In a nutshell, Murray’s comments demonstrate the whole problem of the Future Fund, and of Australia’s broader culture of shareholder irresponsibility.
The biggest problem corporations have is the separation of ownership and control: the fact that the person making the decisions is far removed from the person paying the bills if those decisions go wrong.
That separation is especially acute in government-owned businesses – one reason why privatisation is generally a good thing – but it affects all large corporations to some extent.
We need mechanisms to ensure that directors and executives will serve the shareholders’ interests.

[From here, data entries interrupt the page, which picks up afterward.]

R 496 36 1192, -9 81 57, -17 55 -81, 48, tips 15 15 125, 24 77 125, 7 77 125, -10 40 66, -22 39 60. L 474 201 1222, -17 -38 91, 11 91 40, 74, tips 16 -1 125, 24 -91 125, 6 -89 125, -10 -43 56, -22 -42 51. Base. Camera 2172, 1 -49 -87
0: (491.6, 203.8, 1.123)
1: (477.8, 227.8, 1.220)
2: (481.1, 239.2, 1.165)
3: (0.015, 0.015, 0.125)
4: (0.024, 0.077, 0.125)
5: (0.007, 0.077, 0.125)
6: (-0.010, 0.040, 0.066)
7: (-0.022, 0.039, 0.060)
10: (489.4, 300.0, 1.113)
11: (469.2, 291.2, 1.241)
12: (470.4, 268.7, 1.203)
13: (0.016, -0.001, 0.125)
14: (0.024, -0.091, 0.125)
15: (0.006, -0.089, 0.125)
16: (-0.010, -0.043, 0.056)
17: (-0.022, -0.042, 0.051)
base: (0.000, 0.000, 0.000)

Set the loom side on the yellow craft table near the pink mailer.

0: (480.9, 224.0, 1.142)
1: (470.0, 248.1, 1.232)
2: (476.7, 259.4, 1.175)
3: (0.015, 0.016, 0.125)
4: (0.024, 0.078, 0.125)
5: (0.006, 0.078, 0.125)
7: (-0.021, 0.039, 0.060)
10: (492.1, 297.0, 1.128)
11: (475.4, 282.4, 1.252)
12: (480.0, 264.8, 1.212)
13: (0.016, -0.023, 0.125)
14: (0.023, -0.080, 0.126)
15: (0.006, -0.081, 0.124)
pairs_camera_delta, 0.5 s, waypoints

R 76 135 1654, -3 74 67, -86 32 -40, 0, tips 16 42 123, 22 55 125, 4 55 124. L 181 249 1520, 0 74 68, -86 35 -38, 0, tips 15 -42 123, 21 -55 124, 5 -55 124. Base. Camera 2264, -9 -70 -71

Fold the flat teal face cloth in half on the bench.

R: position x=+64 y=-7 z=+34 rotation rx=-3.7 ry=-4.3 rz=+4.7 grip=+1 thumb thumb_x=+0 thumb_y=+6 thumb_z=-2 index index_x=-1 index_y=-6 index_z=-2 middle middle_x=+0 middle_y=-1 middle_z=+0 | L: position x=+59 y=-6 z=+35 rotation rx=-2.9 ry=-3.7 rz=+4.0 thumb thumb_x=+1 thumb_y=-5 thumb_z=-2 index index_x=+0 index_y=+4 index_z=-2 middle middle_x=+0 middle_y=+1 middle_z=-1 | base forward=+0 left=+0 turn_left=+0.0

But instead people have been bewitched by the idea that corporations somehow have their “own” interests, that can be pursued without reference to the shareholders.
In reality, a corporation just is a particular pattern of obligations among the shareholders. “It” can’t possibly have interests of “its” own independently of them; if management aren’t working for the owners, they’re probably working for themselves. And if the immediate shareholders are just intermediaries – whether government, Future Fund or private investment funds – for the ultimate owners, that only makes the problem worse.
AAP quotes Murray saying that the Future Fund will “act like a normal institutional investor”. But we’ve got too many of those already; institutions that refuse to use the power their shareholding gives them, and therefore allow company managements to stack boards with their own cronies and pursue their own pet projects to the exclusion of the owners’ interests. And while private shareholders or unitholders have the ultimate sanction of selling their shares, the taxpayers won’t be able to sell their share of the Future Fund.
Government control of Telstra is an absurdity. But government ownership without control just means unaccountable management control, and it’s hard to see how that’s any better.